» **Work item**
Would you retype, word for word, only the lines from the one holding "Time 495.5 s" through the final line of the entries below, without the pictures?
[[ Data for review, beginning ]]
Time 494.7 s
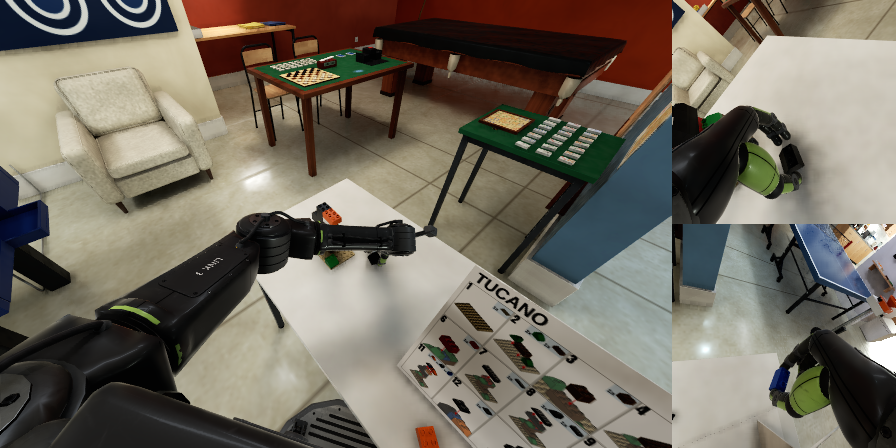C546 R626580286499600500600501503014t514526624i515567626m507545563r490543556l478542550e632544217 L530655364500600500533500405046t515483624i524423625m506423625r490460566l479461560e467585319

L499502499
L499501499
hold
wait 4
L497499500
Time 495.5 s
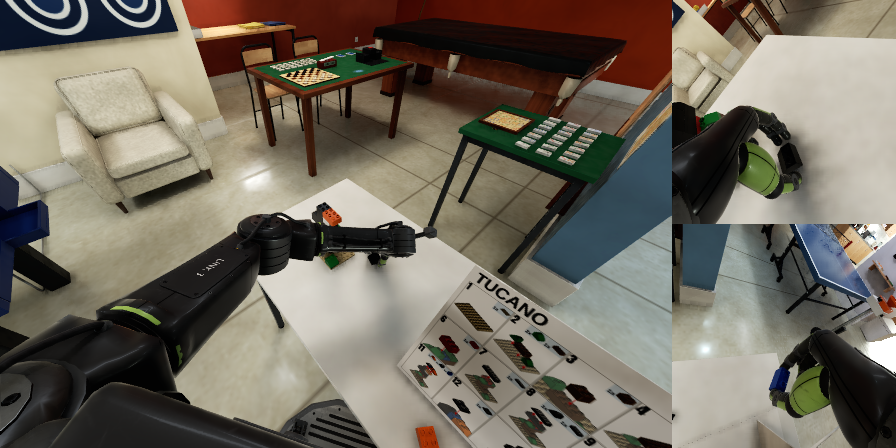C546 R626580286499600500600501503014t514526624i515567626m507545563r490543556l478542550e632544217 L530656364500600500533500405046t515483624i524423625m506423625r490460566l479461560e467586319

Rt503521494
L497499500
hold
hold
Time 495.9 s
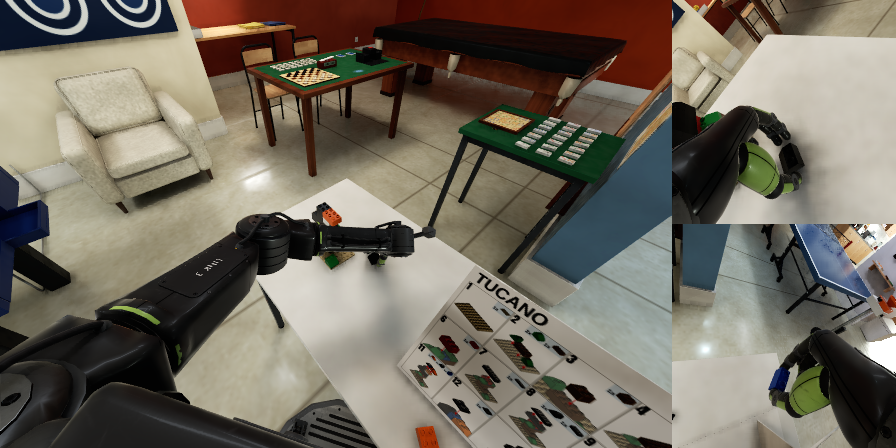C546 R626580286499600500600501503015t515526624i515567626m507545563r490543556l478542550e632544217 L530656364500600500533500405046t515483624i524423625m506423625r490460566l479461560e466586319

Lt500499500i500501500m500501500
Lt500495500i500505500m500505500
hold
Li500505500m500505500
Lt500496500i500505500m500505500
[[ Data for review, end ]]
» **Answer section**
Time 495.5 s
C546 R626580286499600500600501503014t514526624i515567626m507545563r490543556l478542550e632544217 L530656364500600500533500405046t515483624i524423625m506423625r490460566l479461560e467586319

Rt503521494
L497499500
hold
hold
Time 495.9 s
C546 R626580286499600500600501503015t515526624i515567626m507545563r490543556l478542550e632544217 L530656364500600500533500405046t515483624i524423625m506423625r490460566l479461560e466586319

Lt500499500i500501500m500501500
Lt500495500i500505500m500505500
hold
Li500505500m500505500
Lt500496500i500505500m500505500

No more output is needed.